I'll continue to write my great grandfather's story. It is quite impressive. But nothing that Michael did could have impressed me more and made me feel connected so quickly than to start a family name tradition!


  1. I had never been into genealogy, but on a recent vacation to Salt Lake City, I found myself in the Family History Center. I discovered the repetition of names running throughout my maternal grandmother's side of the family ... and the fact that my great great grandfather was a doctor!

    I'm glad that you were able to pass that piece of history down to your children. What a wonderful gift!

  2. You know what's really fun is getting into my Norwegian ancestry! The first name of the father is attached to a "son" or "datter" for boys and girls in the same family. Example: Carl Jacobson has Marie and Joseph as his children. So the kids tell anyone who asks what their names are that they are called Marie Carlsdatter and Joseph Carlson! Isn't that crazy?!! I love it. Thanks for stopping by Tammy. If you want any help getting started let me know. It's a blast.

  3. That's so cool Betsy! In my Dad's family, most of the boys have their father's name as their middle name. The girls miss out on that, though. In my generation, me and my sisters named one another god parents and often used the name of the godparent as a middle name or used a name close to the godparent's name as a first name - I have goddaughters Lauren and Jillian Lori! It's a pretty cool feeling!
    Love your stories!

  4. Thanks Lori! Interesting that the older I get the more significant small things like a name become! You have quite a conversation over at Lifeforinstance today. Can't believe you're talking about crying! Me of all people joining in!

  5. Hi Betsy,

    Wanted to stop by today and check out your blog. I love the theme, it's so beautiful.

    My uncle did the genealogy on my Mom's side and a distant cousin did the genealogy on my Dad's side some time back. I would have to go back through them both to refresh my memory on what I learned since it's been quite a number of years since I read them both.
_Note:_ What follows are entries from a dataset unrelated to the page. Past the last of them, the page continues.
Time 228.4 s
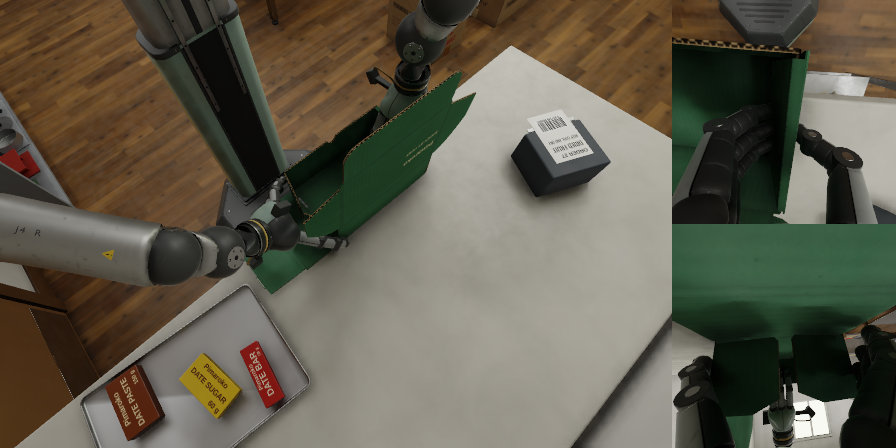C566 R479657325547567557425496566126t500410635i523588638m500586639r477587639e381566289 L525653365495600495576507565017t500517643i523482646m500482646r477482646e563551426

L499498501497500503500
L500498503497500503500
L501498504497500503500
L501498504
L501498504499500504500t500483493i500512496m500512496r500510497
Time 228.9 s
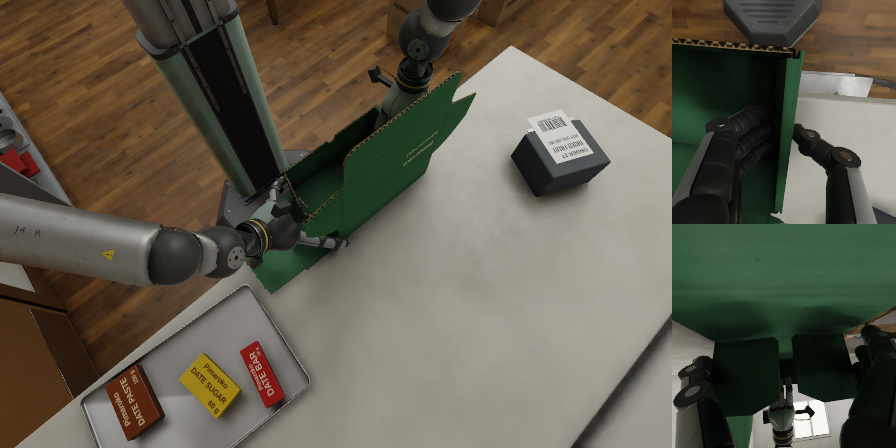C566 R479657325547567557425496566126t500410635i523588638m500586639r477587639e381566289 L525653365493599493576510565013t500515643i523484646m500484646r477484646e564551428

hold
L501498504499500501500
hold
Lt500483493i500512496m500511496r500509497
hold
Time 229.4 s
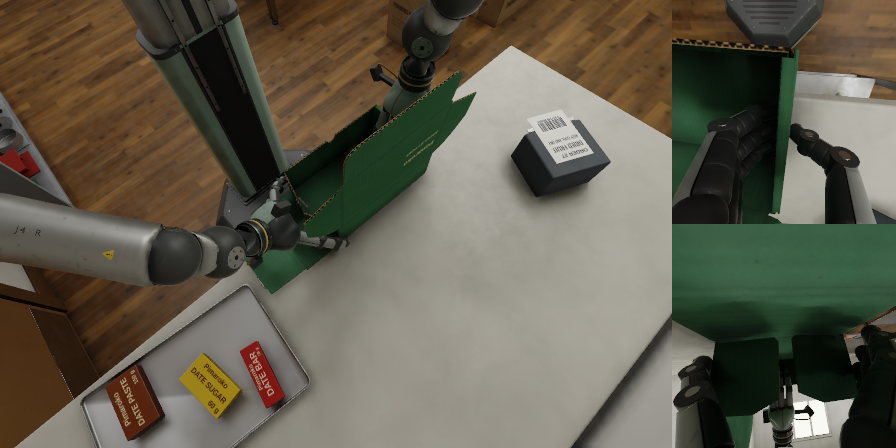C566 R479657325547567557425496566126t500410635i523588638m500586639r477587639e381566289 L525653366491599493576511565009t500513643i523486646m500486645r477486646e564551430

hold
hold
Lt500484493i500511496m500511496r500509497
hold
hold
But I did find them interesting.

    One of the founding fathers of the Methodist Hospital here in Houston was a relative and also delivered my Mom. I also have a relative that signed the Declaration of Independence so I thought that was pretty cool. I also learned that Ronnie Milsap, the country western signer, is also a very distant cousin as well.

    You can find some really neat things about your family by researching your ancestors. I find it fascinating myself.

    I was also named after my Grandfather but my Mom chose to spell it the long way which is why she decided not to give me a middle name.

    Okay, that comment was long enough so sorry about that. Kind of got to rambling a little.

    Enjoyed the post and I always liked to find out why kids were names certain things. Guess that's why your post caught my eye today!

    Hope you are enjoying your day!


  6. We always make a point of using a name to honor and help remember family members. I think that it is pretty cool to do it.

  7. Hi Adrienne!
    Loved your comment. Thanks for reading. You're so lucky to have someone doing the family history in your family. You at least know where to go when you want to "refresh your memory"! There are so many people who would love to have that place to go to.
    Could you send me your email? I tried to message you on Twitter but there has to be a mutual follow for it to be sent.

  8. Thanks Jack. We were slow to start the practice. My kids are actually thrilled to share ancestors' names.